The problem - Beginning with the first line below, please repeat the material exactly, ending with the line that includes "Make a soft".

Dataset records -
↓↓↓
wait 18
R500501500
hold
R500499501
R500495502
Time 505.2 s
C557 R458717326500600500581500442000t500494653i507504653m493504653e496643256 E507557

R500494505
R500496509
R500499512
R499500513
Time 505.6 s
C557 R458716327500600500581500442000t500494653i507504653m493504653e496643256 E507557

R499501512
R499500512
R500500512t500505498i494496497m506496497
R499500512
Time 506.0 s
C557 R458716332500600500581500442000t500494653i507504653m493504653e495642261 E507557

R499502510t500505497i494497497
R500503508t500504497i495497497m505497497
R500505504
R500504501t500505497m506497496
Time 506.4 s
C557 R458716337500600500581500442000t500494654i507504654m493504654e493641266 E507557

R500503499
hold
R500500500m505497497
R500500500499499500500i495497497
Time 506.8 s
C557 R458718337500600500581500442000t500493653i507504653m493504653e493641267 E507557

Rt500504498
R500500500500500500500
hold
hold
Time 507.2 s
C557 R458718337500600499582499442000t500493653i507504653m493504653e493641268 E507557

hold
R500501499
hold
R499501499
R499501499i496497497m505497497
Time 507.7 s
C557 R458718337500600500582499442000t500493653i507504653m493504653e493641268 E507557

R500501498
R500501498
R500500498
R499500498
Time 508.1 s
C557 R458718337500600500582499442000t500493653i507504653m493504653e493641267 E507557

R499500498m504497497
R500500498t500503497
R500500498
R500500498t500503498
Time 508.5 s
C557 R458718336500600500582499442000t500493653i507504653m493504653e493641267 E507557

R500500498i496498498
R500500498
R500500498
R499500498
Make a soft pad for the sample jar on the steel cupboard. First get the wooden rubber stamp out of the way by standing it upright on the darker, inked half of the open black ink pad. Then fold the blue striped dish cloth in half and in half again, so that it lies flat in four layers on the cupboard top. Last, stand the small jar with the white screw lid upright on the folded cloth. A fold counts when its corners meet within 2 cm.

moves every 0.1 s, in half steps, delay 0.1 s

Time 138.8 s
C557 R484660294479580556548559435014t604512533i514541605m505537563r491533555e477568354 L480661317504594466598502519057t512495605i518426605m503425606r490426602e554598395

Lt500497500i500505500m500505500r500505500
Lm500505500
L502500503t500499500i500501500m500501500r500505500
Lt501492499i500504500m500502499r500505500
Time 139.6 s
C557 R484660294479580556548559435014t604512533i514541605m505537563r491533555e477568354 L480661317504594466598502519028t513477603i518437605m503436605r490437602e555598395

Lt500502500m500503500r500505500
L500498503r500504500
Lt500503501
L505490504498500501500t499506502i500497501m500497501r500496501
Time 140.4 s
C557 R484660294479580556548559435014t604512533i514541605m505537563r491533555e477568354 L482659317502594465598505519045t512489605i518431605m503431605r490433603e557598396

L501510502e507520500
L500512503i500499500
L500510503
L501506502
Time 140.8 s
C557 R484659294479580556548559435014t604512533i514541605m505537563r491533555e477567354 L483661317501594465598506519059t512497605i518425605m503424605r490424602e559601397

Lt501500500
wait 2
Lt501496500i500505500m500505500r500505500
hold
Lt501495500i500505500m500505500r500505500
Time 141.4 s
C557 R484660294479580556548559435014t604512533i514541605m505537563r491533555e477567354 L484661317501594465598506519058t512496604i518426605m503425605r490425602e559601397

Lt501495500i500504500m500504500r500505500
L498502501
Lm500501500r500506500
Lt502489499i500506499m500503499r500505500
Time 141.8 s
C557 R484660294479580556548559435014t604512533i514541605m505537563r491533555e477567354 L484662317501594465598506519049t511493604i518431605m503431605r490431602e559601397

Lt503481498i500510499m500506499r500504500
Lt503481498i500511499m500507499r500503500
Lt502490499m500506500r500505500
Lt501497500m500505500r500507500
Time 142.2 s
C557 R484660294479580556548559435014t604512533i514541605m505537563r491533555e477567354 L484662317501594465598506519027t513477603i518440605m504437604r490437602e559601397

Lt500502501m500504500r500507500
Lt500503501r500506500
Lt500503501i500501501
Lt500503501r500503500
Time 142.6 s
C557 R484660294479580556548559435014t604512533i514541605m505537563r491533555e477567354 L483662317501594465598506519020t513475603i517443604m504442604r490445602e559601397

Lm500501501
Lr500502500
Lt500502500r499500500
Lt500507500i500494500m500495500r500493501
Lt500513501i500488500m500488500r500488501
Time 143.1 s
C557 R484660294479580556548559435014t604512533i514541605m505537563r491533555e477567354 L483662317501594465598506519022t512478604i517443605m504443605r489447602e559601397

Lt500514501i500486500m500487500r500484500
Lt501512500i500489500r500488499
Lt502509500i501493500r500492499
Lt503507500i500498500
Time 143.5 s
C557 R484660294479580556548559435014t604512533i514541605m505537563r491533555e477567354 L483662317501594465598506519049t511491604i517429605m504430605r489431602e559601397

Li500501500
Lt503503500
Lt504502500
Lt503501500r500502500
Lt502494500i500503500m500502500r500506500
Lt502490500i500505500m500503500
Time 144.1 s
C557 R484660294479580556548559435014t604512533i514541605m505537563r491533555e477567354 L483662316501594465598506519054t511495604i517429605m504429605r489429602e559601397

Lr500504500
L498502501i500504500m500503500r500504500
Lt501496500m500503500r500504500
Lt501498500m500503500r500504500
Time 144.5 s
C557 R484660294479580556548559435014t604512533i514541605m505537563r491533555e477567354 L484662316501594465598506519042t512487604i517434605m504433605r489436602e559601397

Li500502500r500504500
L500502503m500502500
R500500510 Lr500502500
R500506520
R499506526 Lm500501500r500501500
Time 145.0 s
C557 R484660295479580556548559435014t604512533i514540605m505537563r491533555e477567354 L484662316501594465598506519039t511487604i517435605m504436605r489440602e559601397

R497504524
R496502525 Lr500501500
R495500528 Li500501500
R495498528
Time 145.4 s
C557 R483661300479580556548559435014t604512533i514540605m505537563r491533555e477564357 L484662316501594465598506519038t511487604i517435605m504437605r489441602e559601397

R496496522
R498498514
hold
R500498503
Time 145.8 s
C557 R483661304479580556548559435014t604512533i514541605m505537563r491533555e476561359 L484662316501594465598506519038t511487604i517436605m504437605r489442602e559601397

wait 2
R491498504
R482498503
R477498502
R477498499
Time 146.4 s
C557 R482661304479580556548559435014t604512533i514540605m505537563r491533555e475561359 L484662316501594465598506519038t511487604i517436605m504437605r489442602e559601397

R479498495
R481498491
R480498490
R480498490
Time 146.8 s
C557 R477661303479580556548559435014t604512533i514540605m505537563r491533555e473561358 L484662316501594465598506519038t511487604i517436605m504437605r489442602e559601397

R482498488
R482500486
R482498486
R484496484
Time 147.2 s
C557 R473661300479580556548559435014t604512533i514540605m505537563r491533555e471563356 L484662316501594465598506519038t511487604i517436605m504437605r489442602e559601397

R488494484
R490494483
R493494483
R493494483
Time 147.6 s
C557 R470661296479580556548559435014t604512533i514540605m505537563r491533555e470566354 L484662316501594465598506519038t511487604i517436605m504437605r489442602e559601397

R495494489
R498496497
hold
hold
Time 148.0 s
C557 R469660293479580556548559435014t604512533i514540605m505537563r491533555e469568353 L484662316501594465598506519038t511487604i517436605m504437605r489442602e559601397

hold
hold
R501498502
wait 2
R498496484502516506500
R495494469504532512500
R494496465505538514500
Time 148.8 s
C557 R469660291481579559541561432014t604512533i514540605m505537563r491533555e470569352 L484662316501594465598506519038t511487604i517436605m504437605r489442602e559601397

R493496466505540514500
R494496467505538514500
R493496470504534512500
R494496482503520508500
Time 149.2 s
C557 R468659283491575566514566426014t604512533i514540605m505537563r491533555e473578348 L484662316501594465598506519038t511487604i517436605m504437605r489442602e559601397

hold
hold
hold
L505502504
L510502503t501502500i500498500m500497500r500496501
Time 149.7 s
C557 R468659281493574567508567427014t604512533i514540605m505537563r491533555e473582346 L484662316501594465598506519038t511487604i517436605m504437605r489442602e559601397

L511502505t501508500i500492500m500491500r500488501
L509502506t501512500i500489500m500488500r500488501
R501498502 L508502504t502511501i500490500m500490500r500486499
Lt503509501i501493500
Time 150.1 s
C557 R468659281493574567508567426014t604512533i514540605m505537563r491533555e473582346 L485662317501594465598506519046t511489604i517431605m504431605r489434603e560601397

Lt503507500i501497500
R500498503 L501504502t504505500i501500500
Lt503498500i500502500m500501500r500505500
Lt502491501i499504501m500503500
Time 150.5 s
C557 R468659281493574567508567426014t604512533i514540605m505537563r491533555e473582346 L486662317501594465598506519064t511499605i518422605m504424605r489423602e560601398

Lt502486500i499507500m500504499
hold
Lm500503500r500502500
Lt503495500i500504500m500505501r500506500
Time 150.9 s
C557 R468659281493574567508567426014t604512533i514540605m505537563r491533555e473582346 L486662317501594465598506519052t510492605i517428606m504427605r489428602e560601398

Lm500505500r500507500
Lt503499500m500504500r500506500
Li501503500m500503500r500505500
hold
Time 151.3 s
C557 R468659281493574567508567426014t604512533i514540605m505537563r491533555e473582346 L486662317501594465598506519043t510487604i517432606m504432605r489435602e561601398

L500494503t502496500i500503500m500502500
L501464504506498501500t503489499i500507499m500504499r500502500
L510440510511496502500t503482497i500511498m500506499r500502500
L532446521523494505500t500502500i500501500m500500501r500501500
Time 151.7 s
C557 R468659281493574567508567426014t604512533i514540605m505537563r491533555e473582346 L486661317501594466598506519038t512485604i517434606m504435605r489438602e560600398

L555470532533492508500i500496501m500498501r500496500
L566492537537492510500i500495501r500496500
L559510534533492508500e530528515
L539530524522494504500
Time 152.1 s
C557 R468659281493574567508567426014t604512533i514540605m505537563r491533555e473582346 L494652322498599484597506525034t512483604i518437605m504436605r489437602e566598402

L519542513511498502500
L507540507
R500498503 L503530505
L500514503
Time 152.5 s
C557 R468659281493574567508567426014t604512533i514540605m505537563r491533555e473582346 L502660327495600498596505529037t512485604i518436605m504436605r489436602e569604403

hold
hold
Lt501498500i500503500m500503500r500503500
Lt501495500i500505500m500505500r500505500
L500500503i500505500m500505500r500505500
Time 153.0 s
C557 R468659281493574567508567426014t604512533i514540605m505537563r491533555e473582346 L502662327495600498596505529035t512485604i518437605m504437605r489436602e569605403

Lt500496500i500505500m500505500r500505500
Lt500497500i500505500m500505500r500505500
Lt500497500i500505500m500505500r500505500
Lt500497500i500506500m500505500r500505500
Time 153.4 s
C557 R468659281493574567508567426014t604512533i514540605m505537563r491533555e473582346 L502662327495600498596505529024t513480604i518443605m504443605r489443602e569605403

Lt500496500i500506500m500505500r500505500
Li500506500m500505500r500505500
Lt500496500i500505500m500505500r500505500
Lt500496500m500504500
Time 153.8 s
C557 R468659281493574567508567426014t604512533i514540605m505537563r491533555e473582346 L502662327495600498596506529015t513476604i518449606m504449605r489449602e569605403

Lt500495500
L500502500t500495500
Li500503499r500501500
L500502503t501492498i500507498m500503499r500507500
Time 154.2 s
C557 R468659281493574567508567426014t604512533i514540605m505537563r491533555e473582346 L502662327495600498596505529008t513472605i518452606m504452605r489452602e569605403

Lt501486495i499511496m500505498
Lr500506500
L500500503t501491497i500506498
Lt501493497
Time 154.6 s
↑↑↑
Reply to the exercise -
wait 18
R500501500
hold
R500499501
R500495502
Time 505.2 s
C557 R458717326500600500581500442000t500494653i507504653m493504653e496643256 E507557

R500494505
R500496509
R500499512
R499500513
Time 505.6 s
C557 R458716327500600500581500442000t500494653i507504653m493504653e496643256 E507557

R499501512
R499500512
R500500512t500505498i494496497m506496497
R499500512
Time 506.0 s
C557 R458716332500600500581500442000t500494653i507504653m493504653e495642261 E507557

R499502510t500505497i494497497
R500503508t500504497i495497497m505497497
R500505504
R500504501t500505497m506497496
Time 506.4 s
C557 R458716337500600500581500442000t500494654i507504654m493504654e493641266 E507557

R500503499
hold
R500500500m505497497
R500500500499499500500i495497497
Time 506.8 s
C557 R458718337500600500581500442000t500493653i507504653m493504653e493641267 E507557

Rt500504498
R500500500500500500500
hold
hold
Time 507.2 s
C557 R458718337500600499582499442000t500493653i507504653m493504653e493641268 E507557

hold
R500501499
hold
R499501499
R499501499i496497497m505497497
Time 507.7 s
C557 R458718337500600500582499442000t500493653i507504653m493504653e493641268 E507557

R500501498
R500501498
R500500498
R499500498
Time 508.1 s
C557 R458718337500600500582499442000t500493653i507504653m493504653e493641267 E507557

R499500498m504497497
R500500498t500503497
R500500498
R500500498t500503498
Time 508.5 s
C557 R458718336500600500582499442000t500493653i507504653m493504653e493641267 E507557

R500500498i496498498
R500500498
R500500498
R499500498
Make a soft pad for the sample jar on the steel cupboard. First get the wooden rubber stamp out of the way by standing it upright on the darker, inked half of the open black ink pad. Then fold the blue striped dish cloth in half and in half again, so that it lies flat in four layers on the cupboard top. Last, stand the small jar with the white screw lid upright on the folded cloth. A fold counts when its corners meet within 2 cm.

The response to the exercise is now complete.